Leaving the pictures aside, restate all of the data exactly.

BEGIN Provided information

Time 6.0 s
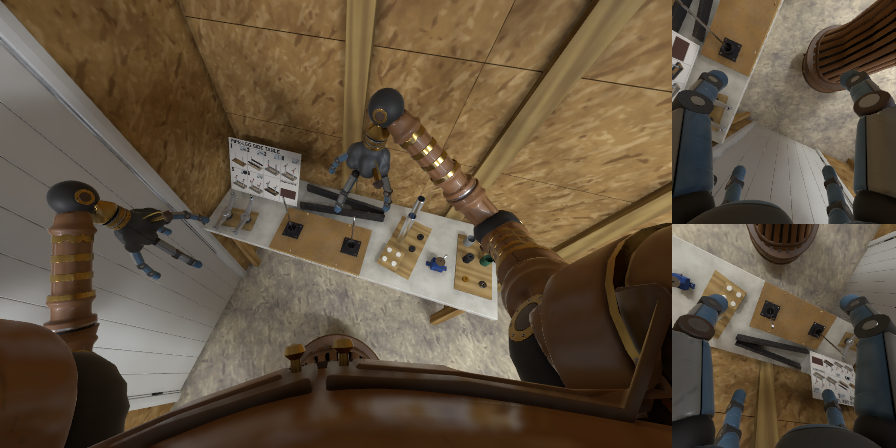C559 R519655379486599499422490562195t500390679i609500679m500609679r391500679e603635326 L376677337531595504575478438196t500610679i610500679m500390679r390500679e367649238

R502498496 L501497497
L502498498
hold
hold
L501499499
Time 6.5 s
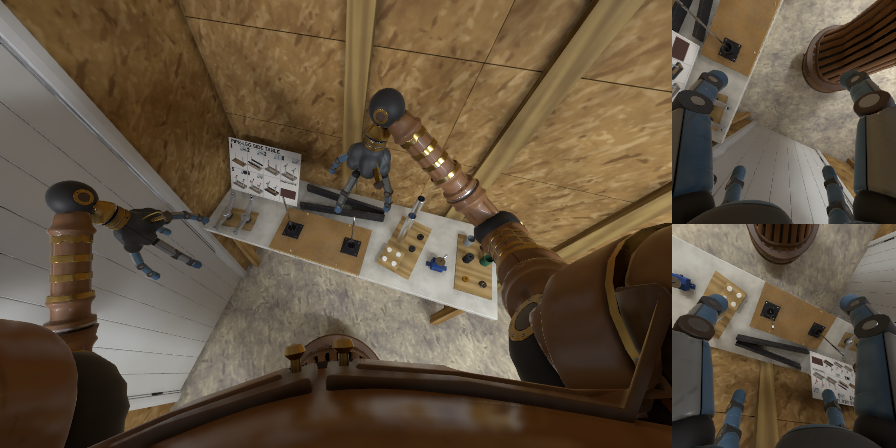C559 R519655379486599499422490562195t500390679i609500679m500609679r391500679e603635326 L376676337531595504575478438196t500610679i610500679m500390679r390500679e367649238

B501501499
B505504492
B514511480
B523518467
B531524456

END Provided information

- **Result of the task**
Time 6.0 s
C559 R519655379486599499422490562195t500390679i609500679m500609679r391500679e603635326 L376677337531595504575478438196t500610679i610500679m500390679r390500679e367649238

R502498496 L501497497
L502498498
hold
hold
L501499499
Time 6.5 s
C559 R519655379486599499422490562195t500390679i609500679m500609679r391500679e603635326 L376676337531595504575478438196t500610679i610500679m500390679r390500679e367649238

B501501499
B505504492
B514511480
B523518467
B531524456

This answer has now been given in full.